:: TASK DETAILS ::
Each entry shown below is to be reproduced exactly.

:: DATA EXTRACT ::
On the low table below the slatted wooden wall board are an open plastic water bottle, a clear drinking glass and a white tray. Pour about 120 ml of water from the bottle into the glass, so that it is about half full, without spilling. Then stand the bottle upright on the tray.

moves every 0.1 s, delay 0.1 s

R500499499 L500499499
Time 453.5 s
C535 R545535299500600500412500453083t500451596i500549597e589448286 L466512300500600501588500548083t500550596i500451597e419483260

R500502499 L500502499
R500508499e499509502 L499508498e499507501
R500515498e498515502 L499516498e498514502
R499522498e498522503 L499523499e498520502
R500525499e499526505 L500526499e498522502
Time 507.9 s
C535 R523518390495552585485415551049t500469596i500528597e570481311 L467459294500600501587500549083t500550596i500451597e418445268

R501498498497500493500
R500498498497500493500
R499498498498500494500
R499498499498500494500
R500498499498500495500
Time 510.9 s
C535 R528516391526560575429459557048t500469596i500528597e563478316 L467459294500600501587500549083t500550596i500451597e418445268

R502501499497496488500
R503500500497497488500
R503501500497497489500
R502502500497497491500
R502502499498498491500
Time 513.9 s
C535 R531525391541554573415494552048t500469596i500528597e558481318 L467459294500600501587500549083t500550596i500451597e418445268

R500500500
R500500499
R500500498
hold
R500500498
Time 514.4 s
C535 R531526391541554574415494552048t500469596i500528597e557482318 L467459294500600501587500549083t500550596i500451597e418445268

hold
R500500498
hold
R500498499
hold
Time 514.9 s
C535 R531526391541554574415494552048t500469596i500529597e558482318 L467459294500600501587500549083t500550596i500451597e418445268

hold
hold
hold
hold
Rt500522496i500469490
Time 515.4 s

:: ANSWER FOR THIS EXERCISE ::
On the low table below the slatted wooden wall board are an open plastic water bottle, a clear drinking glass and a white tray. Pour about 120 ml of water from the bottle into the glass, so that it is about half full, without spilling. Then stand the bottle upright on the tray.

moves every 0.1 s, delay 0.1 s

R500499499 L500499499
Time 453.5 s
C535 R545535299500600500412500453083t500451596i500549597e589448286 L466512300500600501588500548083t500550596i500451597e419483260

R500502499 L500502499
R500508499e499509502 L499508498e499507501
R500515498e498515502 L499516498e498514502
R499522498e498522503 L499523499e498520502
R500525499e499526505 L500526499e498522502
Time 507.9 s
C535 R523518390495552585485415551049t500469596i500528597e570481311 L467459294500600501587500549083t500550596i500451597e418445268

R501498498497500493500
R500498498497500493500
R499498498498500494500
R499498499498500494500
R500498499498500495500
Time 510.9 s
C535 R528516391526560575429459557048t500469596i500528597e563478316 L467459294500600501587500549083t500550596i500451597e418445268

R502501499497496488500
R503500500497497488500
R503501500497497489500
R502502500497497491500
R502502499498498491500
Time 513.9 s
C535 R531525391541554573415494552048t500469596i500528597e558481318 L467459294500600501587500549083t500550596i500451597e418445268

R500500500
R500500499
R500500498
hold
R500500498
Time 514.4 s
C535 R531526391541554574415494552048t500469596i500528597e557482318 L467459294500600501587500549083t500550596i500451597e418445268

hold
R500500498
hold
R500498499
hold
Time 514.9 s
C535 R531526391541554574415494552048t500469596i500529597e558482318 L467459294500600501587500549083t500550596i500451597e418445268

hold
hold
hold
hold
Rt500522496i500469490
Time 515.4 s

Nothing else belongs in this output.